Not only is Rinella a force of nature, he is a force for nature. A brother’s gift of Aldo Leopold’s A Sand County Almanac “was the beginning of my conservation awakening,” he says, which continues to this day.  Since Steven Rinella literary epiphany, he’s pulled together the people to tackle a number of causes, led by MeatEater Director of Conservation Ryan “Cal” Callaghan.

Callaghan sees his job as seeking out worthy causes and groups, connecting with others that have time, talent and “treasure,” as he puts it – cash. Most of their work focuses on public access, Callaghan said, complemented by seasonal and short-term fundraising in their online store through donations of sale proceeds.

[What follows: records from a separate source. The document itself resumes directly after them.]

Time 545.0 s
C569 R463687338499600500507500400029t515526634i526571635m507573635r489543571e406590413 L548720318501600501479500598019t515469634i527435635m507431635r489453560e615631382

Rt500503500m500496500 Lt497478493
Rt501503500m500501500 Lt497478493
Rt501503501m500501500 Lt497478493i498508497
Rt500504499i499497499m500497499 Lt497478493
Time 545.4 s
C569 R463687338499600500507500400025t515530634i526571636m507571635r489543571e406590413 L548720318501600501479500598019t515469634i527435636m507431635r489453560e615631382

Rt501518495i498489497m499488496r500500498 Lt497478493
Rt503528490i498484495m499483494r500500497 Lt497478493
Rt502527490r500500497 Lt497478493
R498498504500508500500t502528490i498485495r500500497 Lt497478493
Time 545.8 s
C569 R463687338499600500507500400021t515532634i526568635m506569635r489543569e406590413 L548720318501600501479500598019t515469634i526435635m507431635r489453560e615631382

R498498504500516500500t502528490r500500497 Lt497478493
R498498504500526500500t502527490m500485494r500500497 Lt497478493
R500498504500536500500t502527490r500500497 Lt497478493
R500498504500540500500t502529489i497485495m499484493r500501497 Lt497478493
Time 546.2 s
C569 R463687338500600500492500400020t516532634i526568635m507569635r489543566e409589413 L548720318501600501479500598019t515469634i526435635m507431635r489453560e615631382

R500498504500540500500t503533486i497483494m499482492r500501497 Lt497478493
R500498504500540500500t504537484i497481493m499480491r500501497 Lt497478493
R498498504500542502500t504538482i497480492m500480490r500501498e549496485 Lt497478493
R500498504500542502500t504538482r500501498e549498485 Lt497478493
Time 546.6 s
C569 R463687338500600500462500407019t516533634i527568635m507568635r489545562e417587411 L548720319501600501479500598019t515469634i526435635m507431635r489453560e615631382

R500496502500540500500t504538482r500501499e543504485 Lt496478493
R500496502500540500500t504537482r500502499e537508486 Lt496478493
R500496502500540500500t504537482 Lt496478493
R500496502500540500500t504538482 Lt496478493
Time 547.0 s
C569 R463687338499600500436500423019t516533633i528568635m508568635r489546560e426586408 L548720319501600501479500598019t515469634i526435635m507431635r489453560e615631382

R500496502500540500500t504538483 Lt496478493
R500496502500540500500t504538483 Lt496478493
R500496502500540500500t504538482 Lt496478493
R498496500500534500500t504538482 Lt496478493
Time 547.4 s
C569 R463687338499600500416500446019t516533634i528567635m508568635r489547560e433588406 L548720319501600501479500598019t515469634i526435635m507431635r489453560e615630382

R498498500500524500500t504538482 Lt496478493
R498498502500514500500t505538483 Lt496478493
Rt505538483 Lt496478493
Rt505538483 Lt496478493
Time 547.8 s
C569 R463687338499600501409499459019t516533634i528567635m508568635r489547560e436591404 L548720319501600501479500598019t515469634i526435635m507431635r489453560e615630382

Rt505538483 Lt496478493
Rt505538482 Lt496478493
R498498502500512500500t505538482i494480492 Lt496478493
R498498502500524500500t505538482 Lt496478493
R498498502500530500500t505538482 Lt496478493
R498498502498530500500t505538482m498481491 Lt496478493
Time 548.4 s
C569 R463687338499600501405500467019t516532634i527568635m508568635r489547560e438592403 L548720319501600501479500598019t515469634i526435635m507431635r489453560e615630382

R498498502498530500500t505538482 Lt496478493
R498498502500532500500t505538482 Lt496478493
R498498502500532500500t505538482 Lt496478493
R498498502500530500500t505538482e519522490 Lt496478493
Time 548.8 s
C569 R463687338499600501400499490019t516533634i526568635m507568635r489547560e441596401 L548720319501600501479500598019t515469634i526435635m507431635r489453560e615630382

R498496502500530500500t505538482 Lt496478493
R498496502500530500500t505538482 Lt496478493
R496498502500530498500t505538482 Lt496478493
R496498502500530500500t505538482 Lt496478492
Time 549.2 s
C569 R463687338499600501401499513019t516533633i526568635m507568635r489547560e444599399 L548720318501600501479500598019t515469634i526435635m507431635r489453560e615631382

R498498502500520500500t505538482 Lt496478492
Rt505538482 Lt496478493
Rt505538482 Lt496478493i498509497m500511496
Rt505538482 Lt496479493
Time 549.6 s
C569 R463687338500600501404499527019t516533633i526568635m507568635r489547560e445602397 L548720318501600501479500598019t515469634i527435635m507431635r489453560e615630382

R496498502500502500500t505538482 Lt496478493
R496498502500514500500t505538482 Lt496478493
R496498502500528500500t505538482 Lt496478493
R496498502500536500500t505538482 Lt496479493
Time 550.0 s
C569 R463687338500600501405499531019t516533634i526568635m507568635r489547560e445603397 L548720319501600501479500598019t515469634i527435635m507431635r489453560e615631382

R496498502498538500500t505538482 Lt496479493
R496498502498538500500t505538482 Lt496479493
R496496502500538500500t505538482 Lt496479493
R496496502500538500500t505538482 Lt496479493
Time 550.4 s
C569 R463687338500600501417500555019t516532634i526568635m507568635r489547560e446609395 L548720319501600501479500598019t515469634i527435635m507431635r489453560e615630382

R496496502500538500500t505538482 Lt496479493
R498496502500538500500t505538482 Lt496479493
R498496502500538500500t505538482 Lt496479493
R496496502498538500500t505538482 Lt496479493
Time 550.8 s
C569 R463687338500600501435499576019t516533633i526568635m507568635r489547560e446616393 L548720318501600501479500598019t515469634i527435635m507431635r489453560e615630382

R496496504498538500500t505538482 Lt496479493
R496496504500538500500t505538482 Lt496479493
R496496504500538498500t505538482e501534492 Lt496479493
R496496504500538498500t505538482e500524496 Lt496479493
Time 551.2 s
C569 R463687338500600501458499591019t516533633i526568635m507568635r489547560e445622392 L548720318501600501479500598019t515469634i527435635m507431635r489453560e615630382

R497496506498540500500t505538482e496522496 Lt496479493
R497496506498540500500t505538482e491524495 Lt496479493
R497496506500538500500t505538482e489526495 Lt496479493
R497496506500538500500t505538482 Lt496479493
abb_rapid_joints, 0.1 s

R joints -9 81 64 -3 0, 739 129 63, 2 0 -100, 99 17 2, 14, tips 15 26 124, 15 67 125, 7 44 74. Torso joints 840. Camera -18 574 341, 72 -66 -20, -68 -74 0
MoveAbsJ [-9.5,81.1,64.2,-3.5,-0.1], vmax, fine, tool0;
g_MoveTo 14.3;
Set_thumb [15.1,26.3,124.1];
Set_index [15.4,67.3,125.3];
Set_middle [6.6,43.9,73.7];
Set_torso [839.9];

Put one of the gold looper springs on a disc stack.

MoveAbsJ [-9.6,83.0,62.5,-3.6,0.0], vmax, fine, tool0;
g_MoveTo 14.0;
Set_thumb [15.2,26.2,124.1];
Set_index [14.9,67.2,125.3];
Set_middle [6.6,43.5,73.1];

On the sometimes-contentious topic of “conservation” versus “environmentalism,” Rinella is pragmatic: “Conservation is environmentalism in many respects, it’s just semantics. A lot of our end goals are the same, we’d like to see clean air and clean water, healthy wildlife habitat, abundant wildlife resources, right? If there’s a difference, it’s like arguing about how many angels fit on the head of a pin.”

Rinella wraps both arms and legs around the belief that if we rebuild it (the habitat), they will come (wildlife). He has finessed hunting, fishing and foraging into an inclusive, soup-to-nuts (pun intended) art form, living in harmony with the natural world.